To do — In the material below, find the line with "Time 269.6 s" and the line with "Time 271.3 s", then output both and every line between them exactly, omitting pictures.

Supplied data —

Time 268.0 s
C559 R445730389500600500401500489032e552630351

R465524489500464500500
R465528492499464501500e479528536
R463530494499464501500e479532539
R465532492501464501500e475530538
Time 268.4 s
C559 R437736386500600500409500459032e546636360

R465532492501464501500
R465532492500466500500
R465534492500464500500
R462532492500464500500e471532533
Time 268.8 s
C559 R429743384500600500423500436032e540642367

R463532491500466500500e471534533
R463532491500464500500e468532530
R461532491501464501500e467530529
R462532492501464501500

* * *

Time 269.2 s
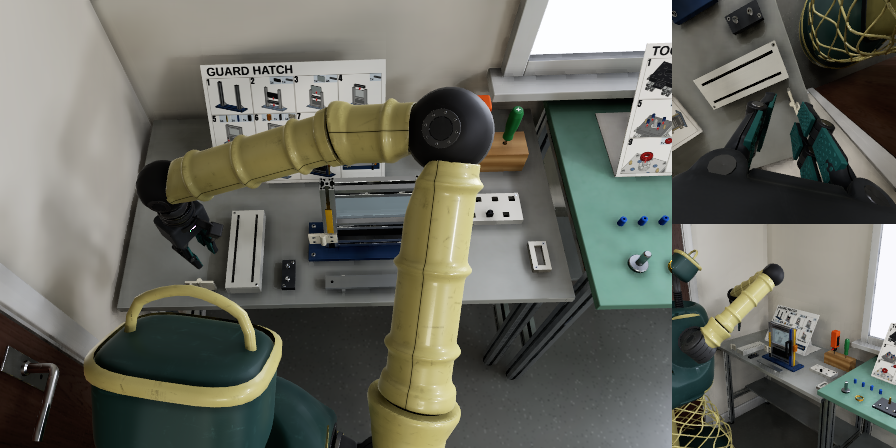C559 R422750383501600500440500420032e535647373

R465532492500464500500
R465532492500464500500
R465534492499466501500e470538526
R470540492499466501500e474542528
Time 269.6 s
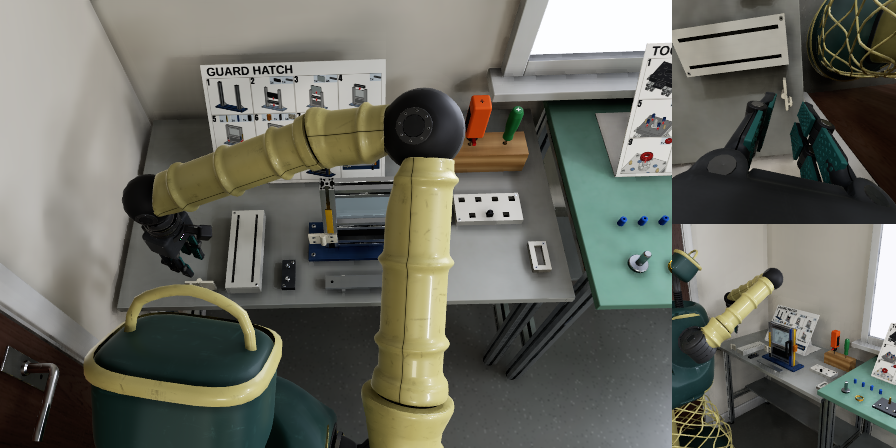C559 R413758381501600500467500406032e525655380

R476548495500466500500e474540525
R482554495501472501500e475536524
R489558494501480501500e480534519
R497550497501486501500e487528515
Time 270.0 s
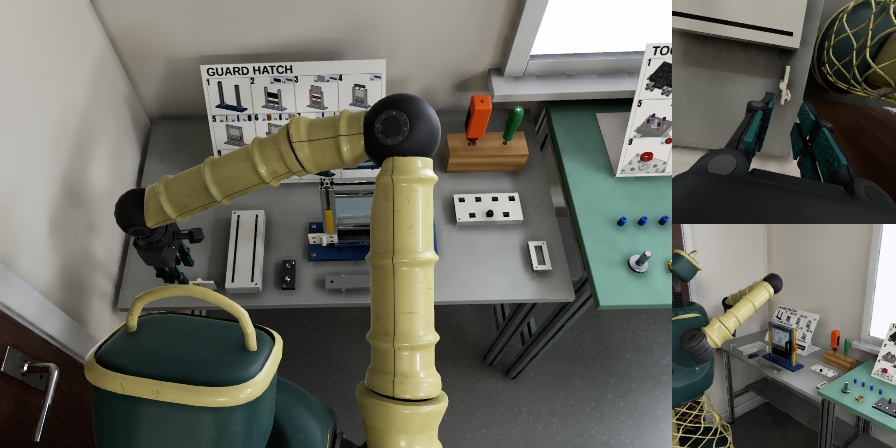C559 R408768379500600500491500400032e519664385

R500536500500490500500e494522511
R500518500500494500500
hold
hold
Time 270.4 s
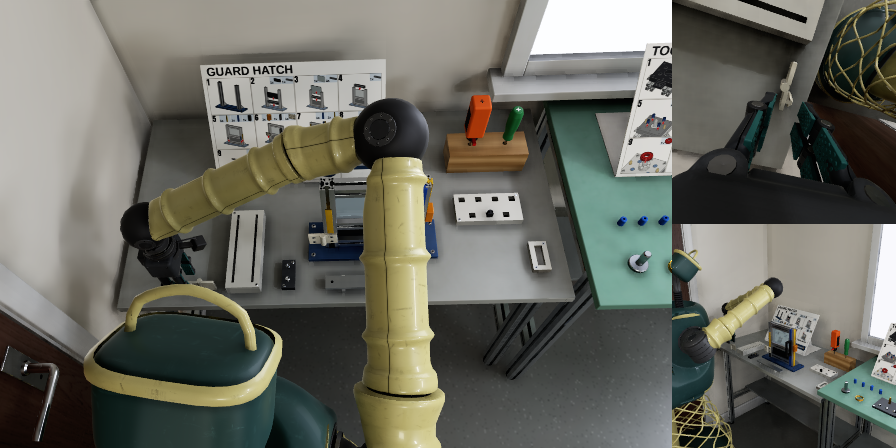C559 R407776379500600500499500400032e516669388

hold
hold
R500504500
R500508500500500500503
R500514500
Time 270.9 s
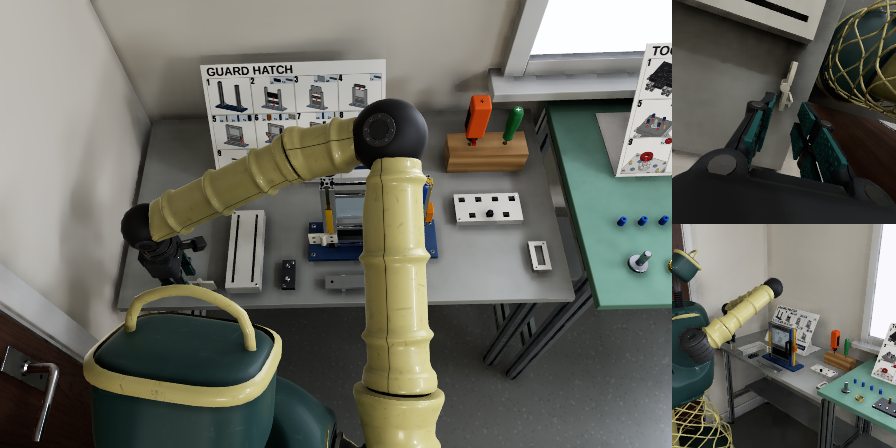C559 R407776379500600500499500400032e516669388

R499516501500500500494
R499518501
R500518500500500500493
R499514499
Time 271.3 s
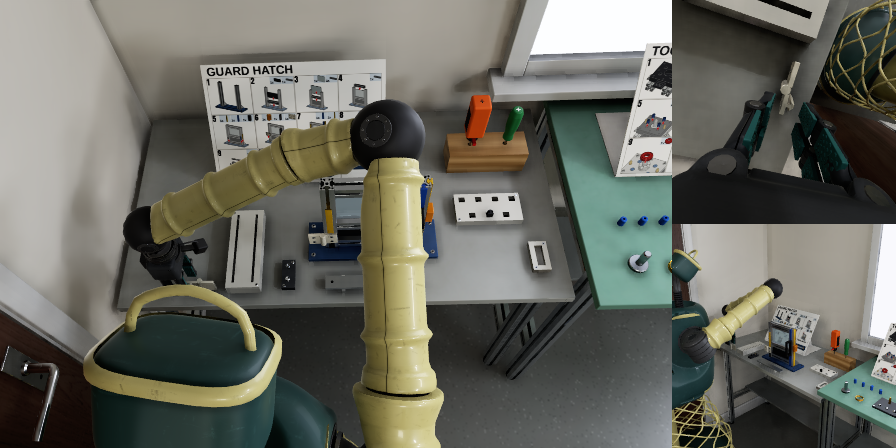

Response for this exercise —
Time 269.6 s
C559 R413758381501600500467500406032e525655380

R476548495500466500500e474540525
R482554495501472501500e475536524
R489558494501480501500e480534519
R497550497501486501500e487528515
Time 270.0 s
C559 R408768379500600500491500400032e519664385

R500536500500490500500e494522511
R500518500500494500500
hold
hold
Time 270.4 s
C559 R407776379500600500499500400032e516669388

hold
hold
R500504500
R500508500500500500503
R500514500
Time 270.9 s
C559 R407776379500600500499500400032e516669388

R499516501500500500494
R499518501
R500518500500500500493
R499514499
Time 271.3 s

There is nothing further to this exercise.